Hair replacement procedures have been around for a long time, but due to advances in hair restoration technology and procedures, there is a resurgent focus on hair restoration in the aesthetic space. As with any popular procedure, high focus equals high volume, which can equal high revenue for an aesthetic practice. The downside to such “hot” procedures is that, due to a lack of understanding and good old fashioned corner cutting, not all hair restoration procedures are created equal. In fact, in terms of safety and quality, hair restoration suffers from many of the same issues that face other common, popular medical cosmetic procedures.
So, if offering hair restoration in your aesthetic practice, here’s what you need to know about hair restoration laws:
Practice of Medicine. As is often the case in aesthetic procedures, people often overlook the fact that hair restoration procedures constitute the practice of medicine and should be performed or supervised by qualified physicians. There are two methods for harvesting the hair follicles that will be used to seed the balding areas: follicular unit transplantation (“FUT”) and follicular unit extraction (“FUE”). While this article will not deep-dive into the hair restoration process, it is important to understand that both FUT and FUE are invasive and seek to remedy a physical condition in the body. The former requires a strip of scalp skin to be excised via scalpel and the latter requires tiny holes to be made in the patient’s scalp with a blade or needle. As we so often reiterate, if a procedure penetrates, pierces, or affects below the epidermis, it is likely considered the practice medicine. This holds true for hair restoration, especially when considering the goal of the treatment is to remedy a physical condition that impacts many men and women.
The reason it is important to understand that hair restoration constitutes the practice of medicine is that this informs initial patient contact and supervision and delegation of the procedure. Specifically, patients seeking hair restoration will need to have an initial consult appropriate to the procedure and physicians will need to carefully consider the required competence and levels of supervision if they choose to delegate the procedure.
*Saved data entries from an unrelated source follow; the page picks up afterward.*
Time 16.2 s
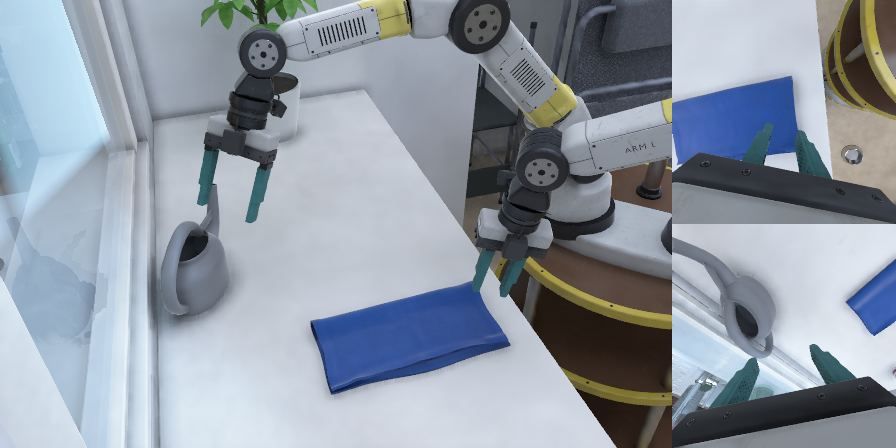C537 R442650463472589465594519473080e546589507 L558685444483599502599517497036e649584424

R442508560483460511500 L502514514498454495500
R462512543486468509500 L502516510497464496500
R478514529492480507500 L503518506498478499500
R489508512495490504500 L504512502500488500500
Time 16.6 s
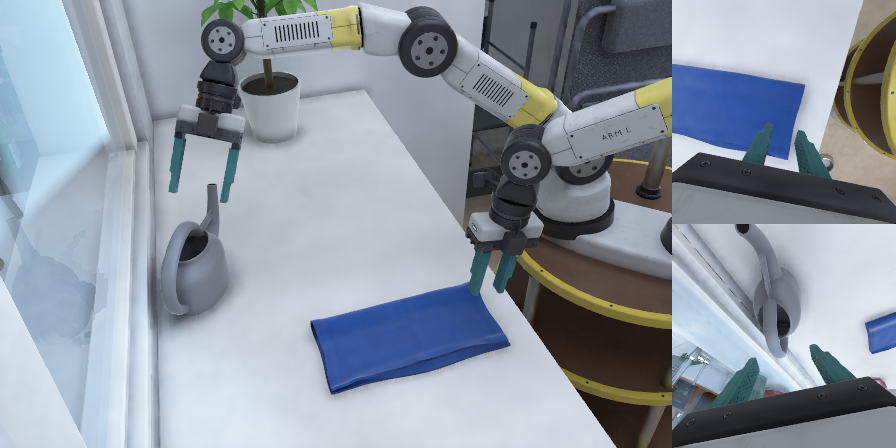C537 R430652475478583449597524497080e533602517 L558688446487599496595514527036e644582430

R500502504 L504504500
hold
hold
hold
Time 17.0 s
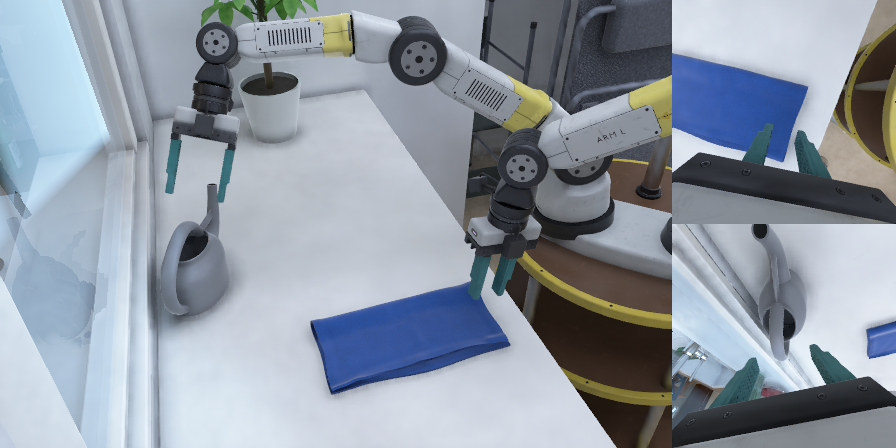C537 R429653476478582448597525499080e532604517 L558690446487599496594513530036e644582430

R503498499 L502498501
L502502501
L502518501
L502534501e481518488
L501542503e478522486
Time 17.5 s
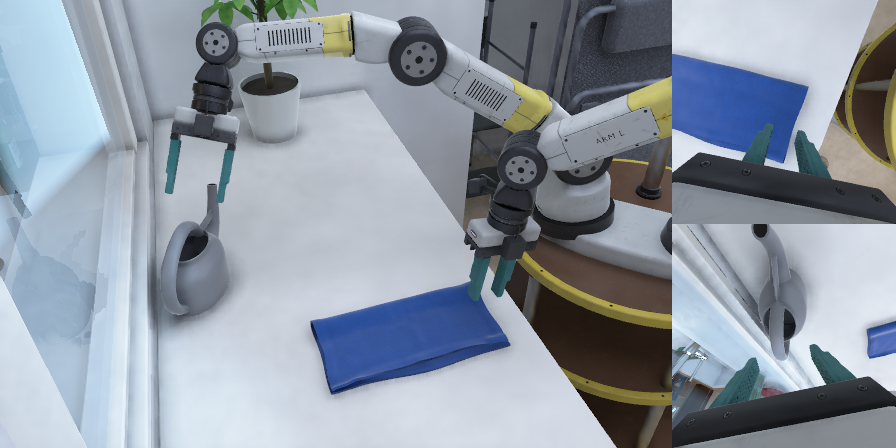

Carefully Consider Delegates. Anyone who has heard ByrdAdatto speak knows that the first issue to consider in delegation and supervision is the diagnosis and treatment plan. In virtually every state, only a physician, nurse practitioner or physician assistant with proper training may determine that a medical procedure is appropriate for the patient. We often call this requirement the compliance widowmaker for aesthetic practices. Other than an investigation arising out of a poor patient outcome, this is the top compliance risk and the most visible to the appropriate boards.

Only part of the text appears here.